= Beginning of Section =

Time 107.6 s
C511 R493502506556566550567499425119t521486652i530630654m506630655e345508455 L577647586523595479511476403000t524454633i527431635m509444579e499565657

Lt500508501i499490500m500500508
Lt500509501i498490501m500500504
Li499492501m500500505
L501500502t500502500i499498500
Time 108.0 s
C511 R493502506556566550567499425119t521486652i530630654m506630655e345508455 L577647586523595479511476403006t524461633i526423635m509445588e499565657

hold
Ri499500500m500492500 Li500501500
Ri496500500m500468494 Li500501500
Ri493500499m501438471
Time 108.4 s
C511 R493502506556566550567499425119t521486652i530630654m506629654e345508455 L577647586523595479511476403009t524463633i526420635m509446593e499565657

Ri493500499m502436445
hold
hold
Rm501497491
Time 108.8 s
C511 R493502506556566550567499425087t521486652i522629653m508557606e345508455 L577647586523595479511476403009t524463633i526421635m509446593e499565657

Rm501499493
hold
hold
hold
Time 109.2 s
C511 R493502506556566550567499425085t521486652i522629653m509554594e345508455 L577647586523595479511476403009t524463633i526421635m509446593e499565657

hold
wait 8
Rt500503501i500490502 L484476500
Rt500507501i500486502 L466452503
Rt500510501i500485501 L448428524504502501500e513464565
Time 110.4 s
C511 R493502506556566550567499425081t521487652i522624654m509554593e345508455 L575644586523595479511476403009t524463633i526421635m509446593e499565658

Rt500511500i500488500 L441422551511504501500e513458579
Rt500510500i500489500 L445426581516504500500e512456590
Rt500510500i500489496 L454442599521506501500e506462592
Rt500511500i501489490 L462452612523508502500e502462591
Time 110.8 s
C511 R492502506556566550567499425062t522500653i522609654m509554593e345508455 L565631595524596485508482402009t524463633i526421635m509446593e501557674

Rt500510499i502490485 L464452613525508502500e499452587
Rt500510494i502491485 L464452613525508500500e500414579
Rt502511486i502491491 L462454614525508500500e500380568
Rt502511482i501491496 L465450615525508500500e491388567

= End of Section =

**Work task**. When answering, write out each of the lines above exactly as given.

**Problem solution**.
Time 107.6 s
C511 R493502506556566550567499425119t521486652i530630654m506630655e345508455 L577647586523595479511476403000t524454633i527431635m509444579e499565657

Lt500508501i499490500m500500508
Lt500509501i498490501m500500504
Li499492501m500500505
L501500502t500502500i499498500
Time 108.0 s
C511 R493502506556566550567499425119t521486652i530630654m506630655e345508455 L577647586523595479511476403006t524461633i526423635m509445588e499565657

hold
Ri499500500m500492500 Li500501500
Ri496500500m500468494 Li500501500
Ri493500499m501438471
Time 108.4 s
C511 R493502506556566550567499425119t521486652i530630654m506629654e345508455 L577647586523595479511476403009t524463633i526420635m509446593e499565657

Ri493500499m502436445
hold
hold
Rm501497491
Time 108.8 s
C511 R493502506556566550567499425087t521486652i522629653m508557606e345508455 L577647586523595479511476403009t524463633i526421635m509446593e499565657

Rm501499493
hold
hold
hold
Time 109.2 s
C511 R493502506556566550567499425085t521486652i522629653m509554594e345508455 L577647586523595479511476403009t524463633i526421635m509446593e499565657

hold
wait 8
Rt500503501i500490502 L484476500
Rt500507501i500486502 L466452503
Rt500510501i500485501 L448428524504502501500e513464565
Time 110.4 s
C511 R493502506556566550567499425081t521487652i522624654m509554593e345508455 L575644586523595479511476403009t524463633i526421635m509446593e499565658

Rt500511500i500488500 L441422551511504501500e513458579
Rt500510500i500489500 L445426581516504500500e512456590
Rt500510500i500489496 L454442599521506501500e506462592
Rt500511500i501489490 L462452612523508502500e502462591
Time 110.8 s
C511 R492502506556566550567499425062t522500653i522609654m509554593e345508455 L565631595524596485508482402009t524463633i526421635m509446593e501557674

Rt500510499i502490485 L464452613525508502500e499452587
Rt500510494i502491485 L464452613525508500500e500414579
Rt502511486i502491491 L462454614525508500500e500380568
Rt502511482i501491496 L465450615525508500500e491388567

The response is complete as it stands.